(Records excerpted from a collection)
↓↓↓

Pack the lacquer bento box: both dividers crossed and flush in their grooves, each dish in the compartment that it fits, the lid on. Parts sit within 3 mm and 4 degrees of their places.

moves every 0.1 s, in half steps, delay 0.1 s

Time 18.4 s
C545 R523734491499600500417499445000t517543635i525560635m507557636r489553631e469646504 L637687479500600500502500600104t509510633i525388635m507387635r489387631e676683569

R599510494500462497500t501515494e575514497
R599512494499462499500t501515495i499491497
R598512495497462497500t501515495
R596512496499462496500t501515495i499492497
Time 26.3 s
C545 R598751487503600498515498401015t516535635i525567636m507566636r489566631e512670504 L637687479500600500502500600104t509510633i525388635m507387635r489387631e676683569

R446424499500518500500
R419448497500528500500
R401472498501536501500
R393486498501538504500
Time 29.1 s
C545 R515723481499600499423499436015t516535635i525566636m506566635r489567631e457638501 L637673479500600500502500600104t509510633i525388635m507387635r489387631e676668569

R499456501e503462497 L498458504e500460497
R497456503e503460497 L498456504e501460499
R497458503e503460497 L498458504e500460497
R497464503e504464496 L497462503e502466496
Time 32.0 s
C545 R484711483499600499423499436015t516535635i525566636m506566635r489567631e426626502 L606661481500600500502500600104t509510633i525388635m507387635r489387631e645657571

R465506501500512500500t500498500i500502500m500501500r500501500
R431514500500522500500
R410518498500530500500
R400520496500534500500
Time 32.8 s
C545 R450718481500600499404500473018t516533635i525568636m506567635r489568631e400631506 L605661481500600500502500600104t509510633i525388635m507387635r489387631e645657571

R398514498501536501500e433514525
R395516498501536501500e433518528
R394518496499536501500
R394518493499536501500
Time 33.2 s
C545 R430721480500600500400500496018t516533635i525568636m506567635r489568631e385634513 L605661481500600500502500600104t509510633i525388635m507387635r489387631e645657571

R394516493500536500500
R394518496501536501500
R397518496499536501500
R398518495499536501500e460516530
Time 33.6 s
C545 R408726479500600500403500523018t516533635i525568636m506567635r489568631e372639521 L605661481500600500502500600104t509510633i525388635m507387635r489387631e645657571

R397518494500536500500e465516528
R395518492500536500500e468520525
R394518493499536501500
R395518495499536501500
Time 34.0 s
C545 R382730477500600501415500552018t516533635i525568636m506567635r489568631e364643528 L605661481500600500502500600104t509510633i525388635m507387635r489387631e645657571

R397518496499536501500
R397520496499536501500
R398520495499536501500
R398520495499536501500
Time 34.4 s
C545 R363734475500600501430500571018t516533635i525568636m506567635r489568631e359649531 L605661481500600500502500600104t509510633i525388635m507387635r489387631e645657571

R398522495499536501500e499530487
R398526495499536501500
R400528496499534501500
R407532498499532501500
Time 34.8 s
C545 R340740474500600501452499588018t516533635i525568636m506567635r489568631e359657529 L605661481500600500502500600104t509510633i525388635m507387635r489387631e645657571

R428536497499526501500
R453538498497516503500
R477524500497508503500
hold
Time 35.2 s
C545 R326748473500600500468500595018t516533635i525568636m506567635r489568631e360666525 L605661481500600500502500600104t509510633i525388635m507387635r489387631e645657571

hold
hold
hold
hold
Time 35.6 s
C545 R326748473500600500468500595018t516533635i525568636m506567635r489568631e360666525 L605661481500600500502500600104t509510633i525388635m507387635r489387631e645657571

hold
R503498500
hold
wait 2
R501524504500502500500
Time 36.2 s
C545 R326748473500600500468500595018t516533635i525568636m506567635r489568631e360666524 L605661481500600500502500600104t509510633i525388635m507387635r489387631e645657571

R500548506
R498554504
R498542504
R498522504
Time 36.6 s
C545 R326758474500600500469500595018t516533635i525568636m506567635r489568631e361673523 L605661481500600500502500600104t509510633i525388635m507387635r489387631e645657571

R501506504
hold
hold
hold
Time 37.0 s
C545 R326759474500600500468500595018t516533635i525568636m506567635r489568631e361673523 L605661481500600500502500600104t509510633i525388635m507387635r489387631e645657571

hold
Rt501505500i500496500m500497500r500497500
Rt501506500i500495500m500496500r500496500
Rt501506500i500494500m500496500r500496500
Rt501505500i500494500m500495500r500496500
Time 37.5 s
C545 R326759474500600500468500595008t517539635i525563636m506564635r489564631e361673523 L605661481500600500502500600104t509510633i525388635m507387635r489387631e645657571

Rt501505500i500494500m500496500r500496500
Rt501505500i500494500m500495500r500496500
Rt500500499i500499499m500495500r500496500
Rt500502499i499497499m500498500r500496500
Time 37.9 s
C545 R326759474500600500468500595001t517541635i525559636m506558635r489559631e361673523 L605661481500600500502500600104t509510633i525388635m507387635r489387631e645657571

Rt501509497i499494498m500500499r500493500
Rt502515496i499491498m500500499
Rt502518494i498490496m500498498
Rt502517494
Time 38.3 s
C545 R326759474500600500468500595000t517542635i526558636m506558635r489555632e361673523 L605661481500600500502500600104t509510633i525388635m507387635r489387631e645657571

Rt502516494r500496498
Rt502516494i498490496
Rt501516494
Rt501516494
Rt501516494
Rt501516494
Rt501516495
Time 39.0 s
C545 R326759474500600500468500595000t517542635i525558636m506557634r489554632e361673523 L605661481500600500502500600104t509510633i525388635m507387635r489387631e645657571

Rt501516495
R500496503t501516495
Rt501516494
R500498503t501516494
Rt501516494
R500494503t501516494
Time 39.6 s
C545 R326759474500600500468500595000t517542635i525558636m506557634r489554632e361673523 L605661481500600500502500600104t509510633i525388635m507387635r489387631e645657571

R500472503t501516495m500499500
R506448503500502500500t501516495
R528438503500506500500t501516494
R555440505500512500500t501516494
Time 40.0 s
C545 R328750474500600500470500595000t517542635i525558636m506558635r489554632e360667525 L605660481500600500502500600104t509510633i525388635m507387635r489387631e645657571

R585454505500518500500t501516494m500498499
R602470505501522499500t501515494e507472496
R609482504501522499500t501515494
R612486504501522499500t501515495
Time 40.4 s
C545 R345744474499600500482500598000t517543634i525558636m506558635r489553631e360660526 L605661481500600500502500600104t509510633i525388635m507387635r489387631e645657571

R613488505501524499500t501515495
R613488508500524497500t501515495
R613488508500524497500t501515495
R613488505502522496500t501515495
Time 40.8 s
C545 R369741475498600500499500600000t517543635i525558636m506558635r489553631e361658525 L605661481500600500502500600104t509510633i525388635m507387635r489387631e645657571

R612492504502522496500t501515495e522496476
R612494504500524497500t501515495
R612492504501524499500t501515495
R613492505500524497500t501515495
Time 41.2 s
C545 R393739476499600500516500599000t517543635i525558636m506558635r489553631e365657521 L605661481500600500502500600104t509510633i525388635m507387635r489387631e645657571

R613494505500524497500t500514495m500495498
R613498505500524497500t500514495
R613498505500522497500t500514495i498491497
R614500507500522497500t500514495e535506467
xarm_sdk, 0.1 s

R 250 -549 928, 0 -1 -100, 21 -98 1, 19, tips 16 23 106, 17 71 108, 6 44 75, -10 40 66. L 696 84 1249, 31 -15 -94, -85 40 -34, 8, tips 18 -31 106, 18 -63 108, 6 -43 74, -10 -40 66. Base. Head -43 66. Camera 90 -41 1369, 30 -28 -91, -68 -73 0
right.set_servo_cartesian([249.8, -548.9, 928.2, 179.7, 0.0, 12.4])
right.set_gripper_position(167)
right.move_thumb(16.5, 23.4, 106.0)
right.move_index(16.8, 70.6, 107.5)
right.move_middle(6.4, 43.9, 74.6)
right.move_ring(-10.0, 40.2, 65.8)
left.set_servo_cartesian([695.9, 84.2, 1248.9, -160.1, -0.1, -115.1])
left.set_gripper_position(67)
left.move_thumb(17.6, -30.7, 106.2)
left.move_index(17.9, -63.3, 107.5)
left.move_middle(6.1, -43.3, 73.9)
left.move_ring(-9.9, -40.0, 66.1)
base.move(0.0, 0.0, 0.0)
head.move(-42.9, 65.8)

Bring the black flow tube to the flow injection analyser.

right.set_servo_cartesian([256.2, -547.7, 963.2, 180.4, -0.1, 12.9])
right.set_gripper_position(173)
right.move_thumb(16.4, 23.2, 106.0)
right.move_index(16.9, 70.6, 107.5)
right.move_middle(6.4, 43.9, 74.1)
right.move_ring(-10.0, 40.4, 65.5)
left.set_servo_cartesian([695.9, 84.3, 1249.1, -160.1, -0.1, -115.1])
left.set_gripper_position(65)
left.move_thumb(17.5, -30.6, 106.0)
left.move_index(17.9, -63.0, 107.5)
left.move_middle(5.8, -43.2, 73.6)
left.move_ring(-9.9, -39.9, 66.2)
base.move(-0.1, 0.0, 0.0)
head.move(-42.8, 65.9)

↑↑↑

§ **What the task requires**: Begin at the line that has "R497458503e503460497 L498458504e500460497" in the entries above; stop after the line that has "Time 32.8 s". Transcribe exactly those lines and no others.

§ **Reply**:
R497458503e503460497 L498458504e500460497
R497464503e504464496 L497462503e502466496
Time 32.0 s
C545 R484711483499600499423499436015t516535635i525566636m506566635r489567631e426626502 L606661481500600500502500600104t509510633i525388635m507387635r489387631e645657571

R465506501500512500500t500498500i500502500m500501500r500501500
R431514500500522500500
R410518498500530500500
R400520496500534500500
Time 32.8 s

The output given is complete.